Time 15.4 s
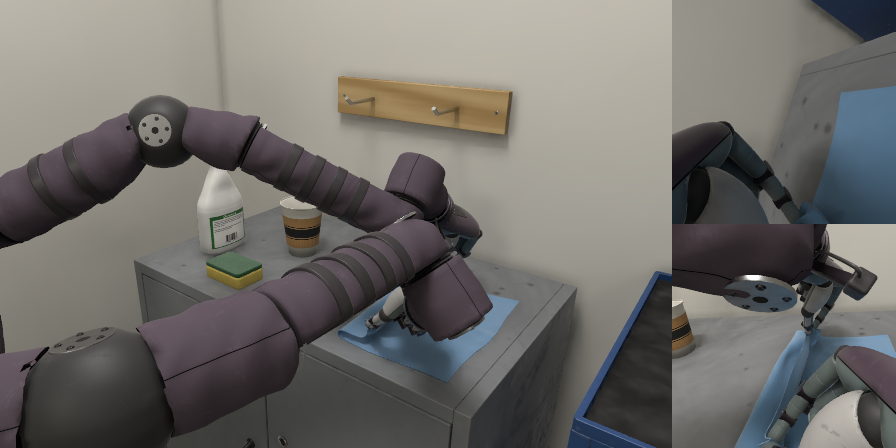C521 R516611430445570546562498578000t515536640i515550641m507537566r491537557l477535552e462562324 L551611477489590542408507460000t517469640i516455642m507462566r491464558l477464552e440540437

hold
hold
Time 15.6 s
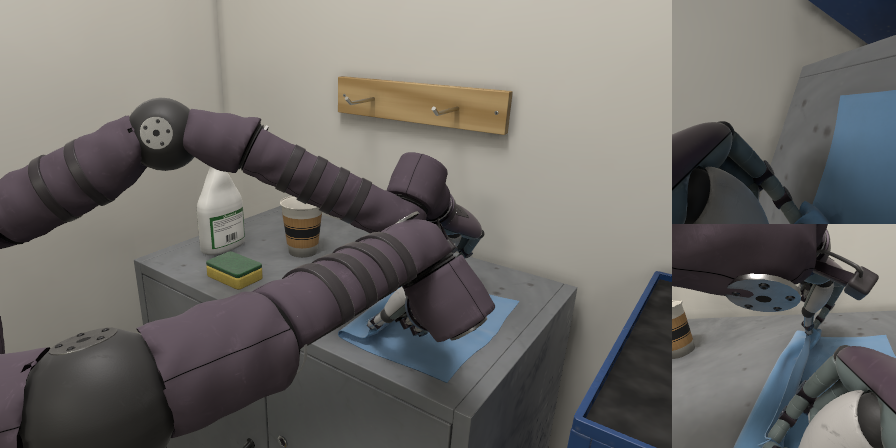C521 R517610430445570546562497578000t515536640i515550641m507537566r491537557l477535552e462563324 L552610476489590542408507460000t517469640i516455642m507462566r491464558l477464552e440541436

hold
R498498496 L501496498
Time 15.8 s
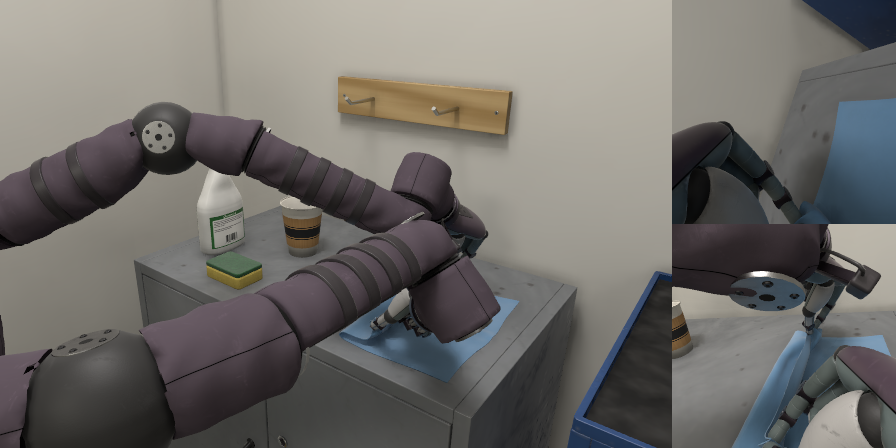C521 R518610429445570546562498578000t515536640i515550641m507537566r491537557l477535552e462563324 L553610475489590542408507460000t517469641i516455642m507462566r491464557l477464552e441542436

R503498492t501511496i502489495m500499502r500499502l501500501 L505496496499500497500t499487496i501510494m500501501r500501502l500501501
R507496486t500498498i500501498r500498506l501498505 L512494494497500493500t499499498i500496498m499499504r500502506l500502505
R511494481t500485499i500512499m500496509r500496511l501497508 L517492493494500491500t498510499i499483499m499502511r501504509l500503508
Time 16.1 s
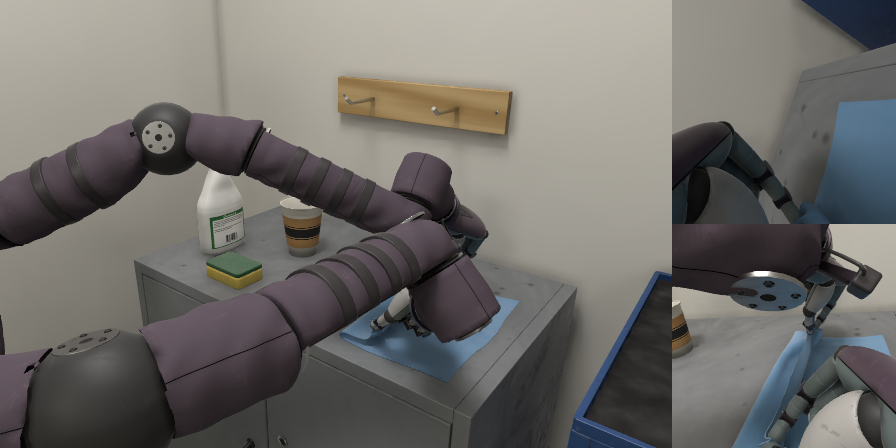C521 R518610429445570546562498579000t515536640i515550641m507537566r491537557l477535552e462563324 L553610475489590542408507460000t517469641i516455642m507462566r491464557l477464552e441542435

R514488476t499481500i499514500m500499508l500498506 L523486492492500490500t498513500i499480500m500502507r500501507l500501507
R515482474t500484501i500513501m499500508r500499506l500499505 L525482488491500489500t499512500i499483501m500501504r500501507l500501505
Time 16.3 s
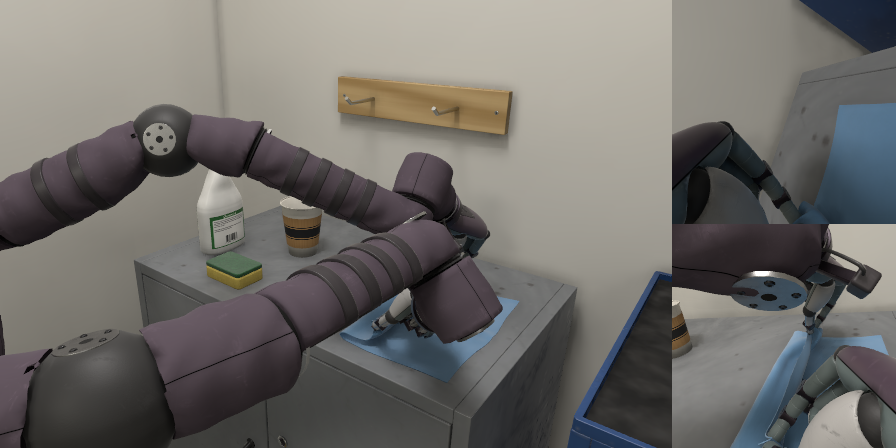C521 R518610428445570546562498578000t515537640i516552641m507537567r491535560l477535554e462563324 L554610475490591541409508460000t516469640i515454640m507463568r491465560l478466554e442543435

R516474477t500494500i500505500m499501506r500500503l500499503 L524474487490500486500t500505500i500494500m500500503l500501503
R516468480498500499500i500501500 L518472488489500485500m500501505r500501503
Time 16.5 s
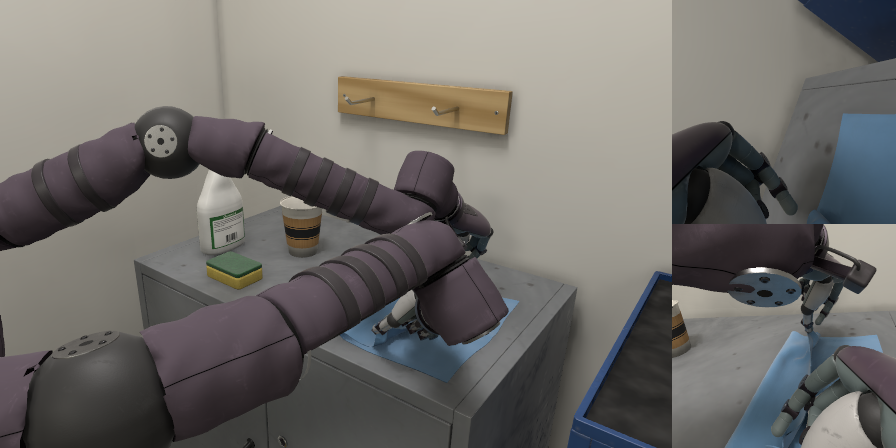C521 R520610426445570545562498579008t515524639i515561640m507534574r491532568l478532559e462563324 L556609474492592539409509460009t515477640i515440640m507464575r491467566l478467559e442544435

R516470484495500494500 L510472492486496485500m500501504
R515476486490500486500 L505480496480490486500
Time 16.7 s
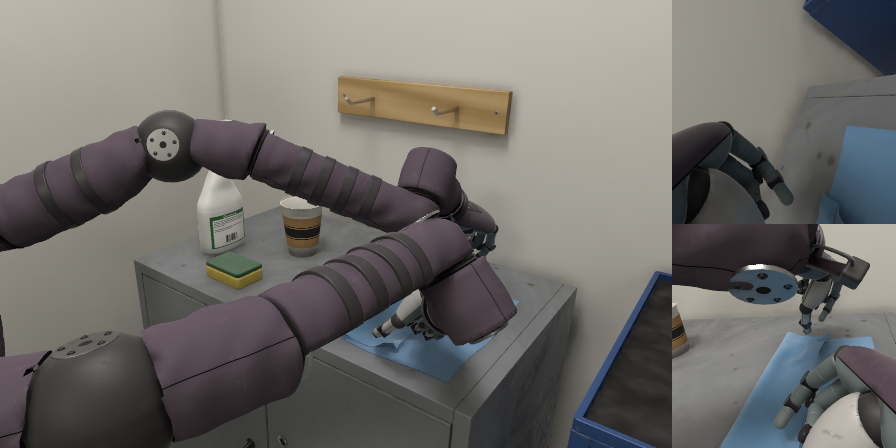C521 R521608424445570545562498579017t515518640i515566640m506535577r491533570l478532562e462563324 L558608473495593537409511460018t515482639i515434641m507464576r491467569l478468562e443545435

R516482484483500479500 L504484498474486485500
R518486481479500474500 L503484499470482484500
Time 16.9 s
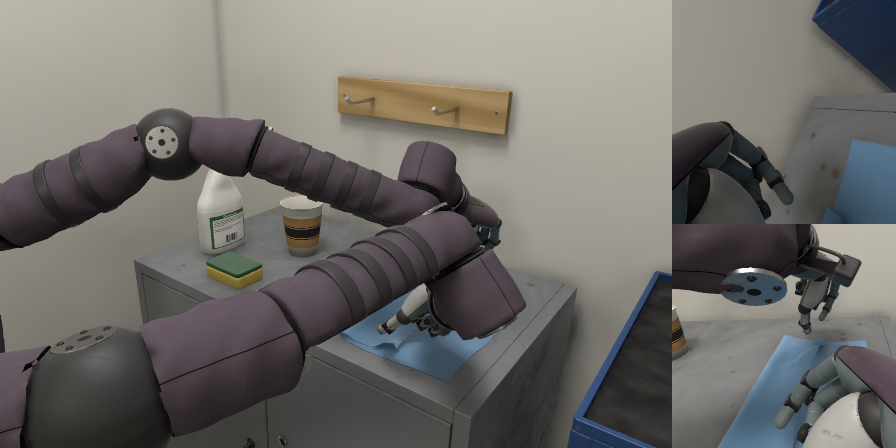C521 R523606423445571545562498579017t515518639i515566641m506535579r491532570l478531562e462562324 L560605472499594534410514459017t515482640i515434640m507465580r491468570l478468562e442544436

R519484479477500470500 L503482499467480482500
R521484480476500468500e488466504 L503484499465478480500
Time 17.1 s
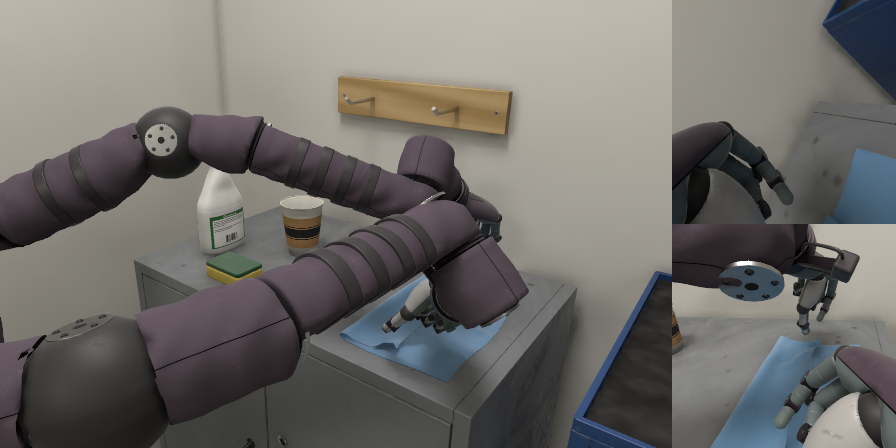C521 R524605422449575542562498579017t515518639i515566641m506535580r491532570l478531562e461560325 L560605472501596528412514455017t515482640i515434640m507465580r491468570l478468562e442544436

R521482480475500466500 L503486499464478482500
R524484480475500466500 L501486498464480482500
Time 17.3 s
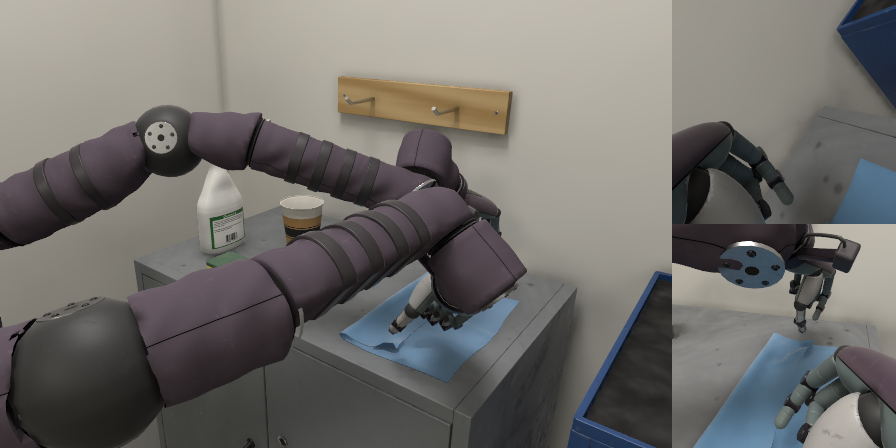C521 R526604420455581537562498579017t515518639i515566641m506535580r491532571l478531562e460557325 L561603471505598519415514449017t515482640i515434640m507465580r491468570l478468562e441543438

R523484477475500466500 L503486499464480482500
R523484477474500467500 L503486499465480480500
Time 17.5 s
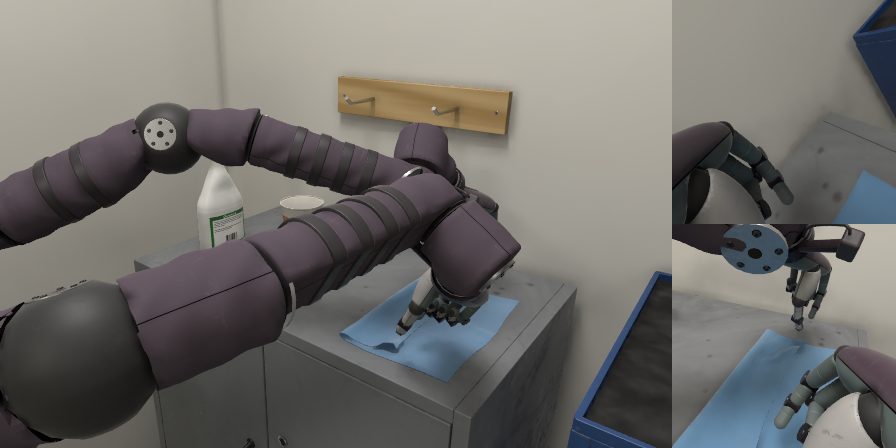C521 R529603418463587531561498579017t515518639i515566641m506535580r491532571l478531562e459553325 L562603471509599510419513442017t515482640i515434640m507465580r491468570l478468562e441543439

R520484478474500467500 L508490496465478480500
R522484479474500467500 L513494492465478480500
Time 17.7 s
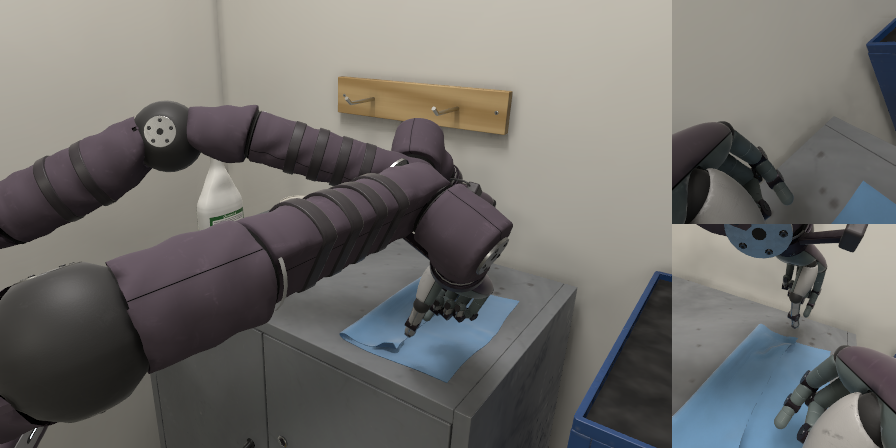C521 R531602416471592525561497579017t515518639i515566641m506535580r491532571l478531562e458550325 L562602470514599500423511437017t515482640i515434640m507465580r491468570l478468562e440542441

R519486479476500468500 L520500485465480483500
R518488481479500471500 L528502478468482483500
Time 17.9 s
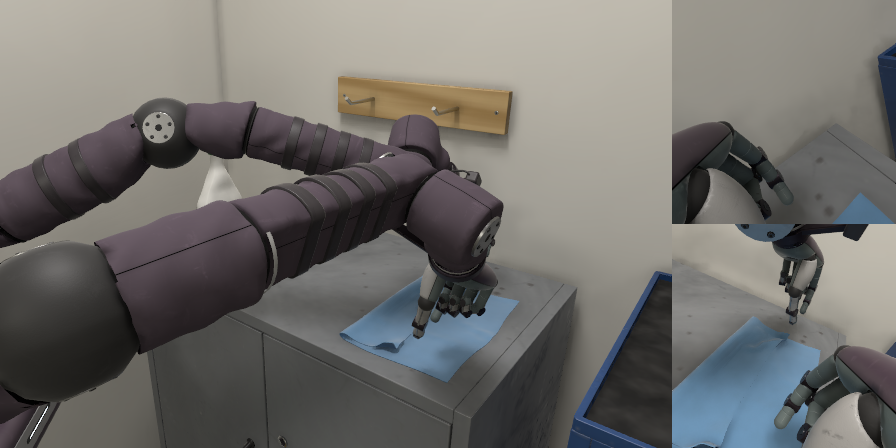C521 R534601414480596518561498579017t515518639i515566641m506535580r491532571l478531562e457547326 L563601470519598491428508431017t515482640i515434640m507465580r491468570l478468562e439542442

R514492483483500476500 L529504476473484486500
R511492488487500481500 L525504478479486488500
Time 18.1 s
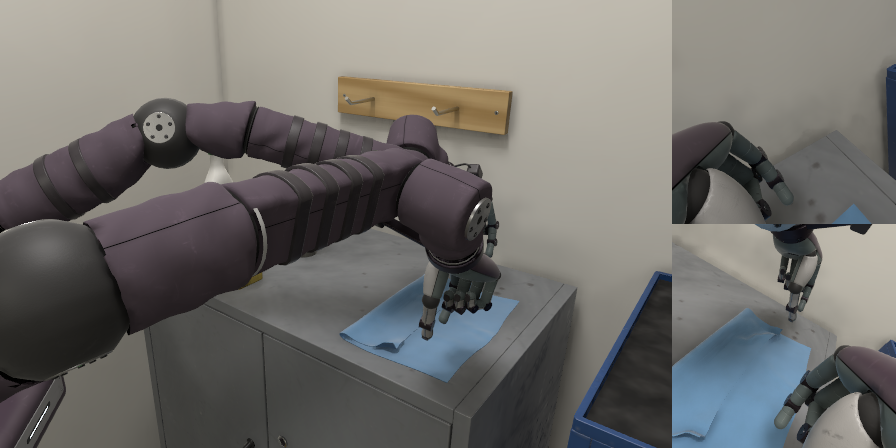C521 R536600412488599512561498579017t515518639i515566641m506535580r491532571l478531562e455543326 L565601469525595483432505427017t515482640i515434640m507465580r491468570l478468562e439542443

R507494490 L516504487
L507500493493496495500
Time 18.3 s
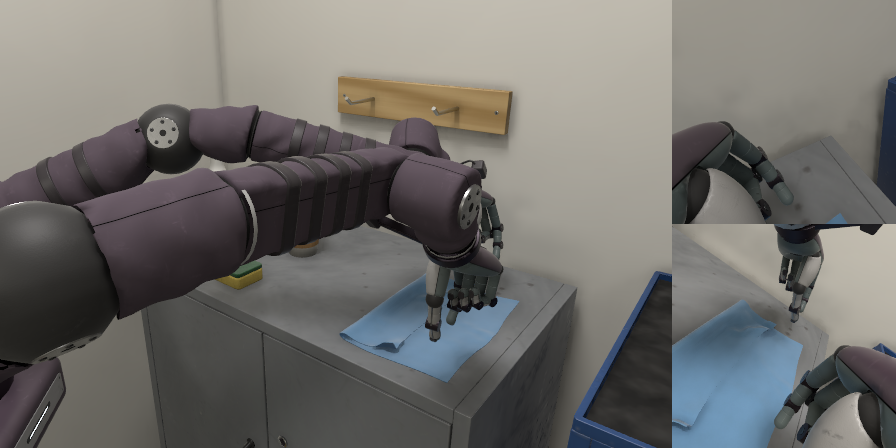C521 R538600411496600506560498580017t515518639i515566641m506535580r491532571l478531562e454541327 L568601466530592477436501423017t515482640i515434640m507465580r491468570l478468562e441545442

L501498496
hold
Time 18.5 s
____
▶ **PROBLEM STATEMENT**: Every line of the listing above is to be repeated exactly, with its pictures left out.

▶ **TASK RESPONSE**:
Time 15.4 s
C521 R516611430445570546562498578000t515536640i515550641m507537566r491537557l477535552e462562324 L551611477489590542408507460000t517469640i516455642m507462566r491464558l477464552e440540437

hold
hold
Time 15.6 s
C521 R517610430445570546562497578000t515536640i515550641m507537566r491537557l477535552e462563324 L552610476489590542408507460000t517469640i516455642m507462566r491464558l477464552e440541436

hold
R498498496 L501496498
Time 15.8 s
C521 R518610429445570546562498578000t515536640i515550641m507537566r491537557l477535552e462563324 L553610475489590542408507460000t517469641i516455642m507462566r491464557l477464552e441542436

R503498492t501511496i502489495m500499502r500499502l501500501 L505496496499500497500t499487496i501510494m500501501r500501502l500501501
R507496486t500498498i500501498r500498506l501498505 L512494494497500493500t499499498i500496498m499499504r500502506l500502505
R511494481t500485499i500512499m500496509r500496511l501497508 L517492493494500491500t498510499i499483499m499502511r501504509l500503508
Time 16.1 s
C521 R518610429445570546562498579000t515536640i515550641m507537566r491537557l477535552e462563324 L553610475489590542408507460000t517469641i516455642m507462566r491464557l477464552e441542435

R514488476t499481500i499514500m500499508l500498506 L523486492492500490500t498513500i499480500m500502507r500501507l500501507
R515482474t500484501i500513501m499500508r500499506l500499505 L525482488491500489500t499512500i499483501m500501504r500501507l500501505
Time 16.3 s
C521 R518610428445570546562498578000t515537640i516552641m507537567r491535560l477535554e462563324 L554610475490591541409508460000t516469640i515454640m507463568r491465560l478466554e442543435

R516474477t500494500i500505500m499501506r500500503l500499503 L524474487490500486500t500505500i500494500m500500503l500501503
R516468480498500499500i500501500 L518472488489500485500m500501505r500501503
Time 16.5 s
C521 R520610426445570545562498579008t515524639i515561640m507534574r491532568l478532559e462563324 L556609474492592539409509460009t515477640i515440640m507464575r491467566l478467559e442544435

R516470484495500494500 L510472492486496485500m500501504
R515476486490500486500 L505480496480490486500
Time 16.7 s
C521 R521608424445570545562498579017t515518640i515566640m506535577r491533570l478532562e462563324 L558608473495593537409511460018t515482639i515434641m507464576r491467569l478468562e443545435

R516482484483500479500 L504484498474486485500
R518486481479500474500 L503484499470482484500
Time 16.9 s
C521 R523606423445571545562498579017t515518639i515566641m506535579r491532570l478531562e462562324 L560605472499594534410514459017t515482640i515434640m507465580r491468570l478468562e442544436

R519484479477500470500 L503482499467480482500
R521484480476500468500e488466504 L503484499465478480500
Time 17.1 s
C521 R524605422449575542562498579017t515518639i515566641m506535580r491532570l478531562e461560325 L560605472501596528412514455017t515482640i515434640m507465580r491468570l478468562e442544436

R521482480475500466500 L503486499464478482500
R524484480475500466500 L501486498464480482500
Time 17.3 s
C521 R526604420455581537562498579017t515518639i515566641m506535580r491532571l478531562e460557325 L561603471505598519415514449017t515482640i515434640m507465580r491468570l478468562e441543438

R523484477475500466500 L503486499464480482500
R523484477474500467500 L503486499465480480500
Time 17.5 s
C521 R529603418463587531561498579017t515518639i515566641m506535580r491532571l478531562e459553325 L562603471509599510419513442017t515482640i515434640m507465580r491468570l478468562e441543439

R520484478474500467500 L508490496465478480500
R522484479474500467500 L513494492465478480500
Time 17.7 s
C521 R531602416471592525561497579017t515518639i515566641m506535580r491532571l478531562e458550325 L562602470514599500423511437017t515482640i515434640m507465580r491468570l478468562e440542441

R519486479476500468500 L520500485465480483500
R518488481479500471500 L528502478468482483500
Time 17.9 s
C521 R534601414480596518561498579017t515518639i515566641m506535580r491532571l478531562e457547326 L563601470519598491428508431017t515482640i515434640m507465580r491468570l478468562e439542442

R514492483483500476500 L529504476473484486500
R511492488487500481500 L525504478479486488500
Time 18.1 s
C521 R536600412488599512561498579017t515518639i515566641m506535580r491532571l478531562e455543326 L565601469525595483432505427017t515482640i515434640m507465580r491468570l478468562e439542443

R507494490 L516504487
L507500493493496495500
Time 18.3 s
C521 R538600411496600506560498580017t515518639i515566641m506535580r491532571l478531562e454541327 L568601466530592477436501423017t515482640i515434640m507465580r491468570l478468562e441545442

L501498496
hold
Time 18.5 s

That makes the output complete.